🤖 AI Summary
This work proposes a robust two-dimensional direction-of-arrival (2D-DOA) estimation method based on tensor “self-healing” to address the severe performance degradation of conventional algorithms when array failures or sparsity disrupt the underlying manifold structure. By partitioning the array into subarrays, performing cross-correlation operations, and reshaping dimensions, the method constructs a third-order PARAFAC tensor with missing entries.

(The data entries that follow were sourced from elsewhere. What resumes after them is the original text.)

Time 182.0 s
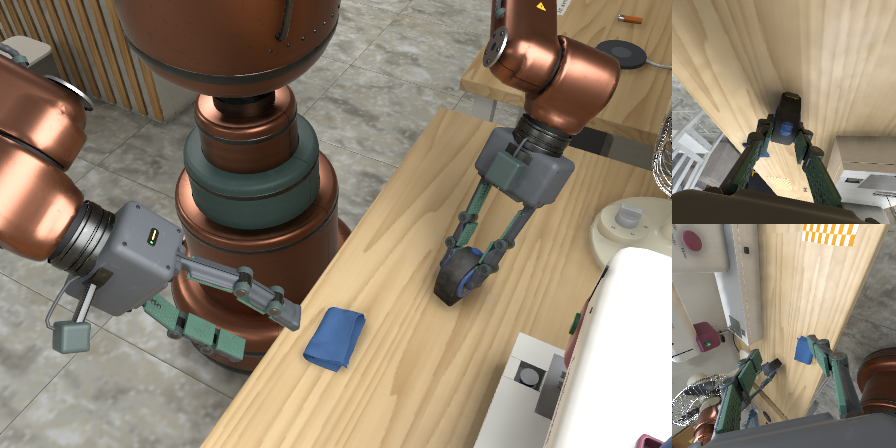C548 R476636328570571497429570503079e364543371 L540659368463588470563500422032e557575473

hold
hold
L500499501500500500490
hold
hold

Leveraging the tensor’s low-rank property, it directly recovers the factor matrices containing DOA information—without requiring additional calibration or explicit data imputation. The approach achieves high-accuracy 2D-DOA estimation even under random sensor failures, significantly enhancing robustness and eliminating dependence on full array integrity. Experimental results on L-shaped arrays demonstrate its superiority over existing techniques.
📝 Abstract
While tensor-based methods excel at Direction-of-Arrival (DOA) estimation, their performance degrades severely with faulty or sparse arrays that violate the required manifold structure. To address this challenge, we propose Tensor Completion for Defective Arrays (TCDA), a robust algorithm that reformulates the physical imperfection problem as a data recovery task within a virtual tensor space. We present a detailed derivation for constructing an incomplete third-order Parallel Factor Analysis (PARAFAC) tensor from the faulty array signals via subarray partitioning, cross-correlation, and dimensional reshaping. Leveraging the tensor's inherent low-rank structure, an Alternating Least Squares (ALS)-based algorithm directly recovers the factor matrices embedding the DOA parameters from the incomplete observations. This approach provides a software-defined'self-healing'capability, demonstrating exceptional robustness against random element failures without requiring additional processing steps for DOA estimation.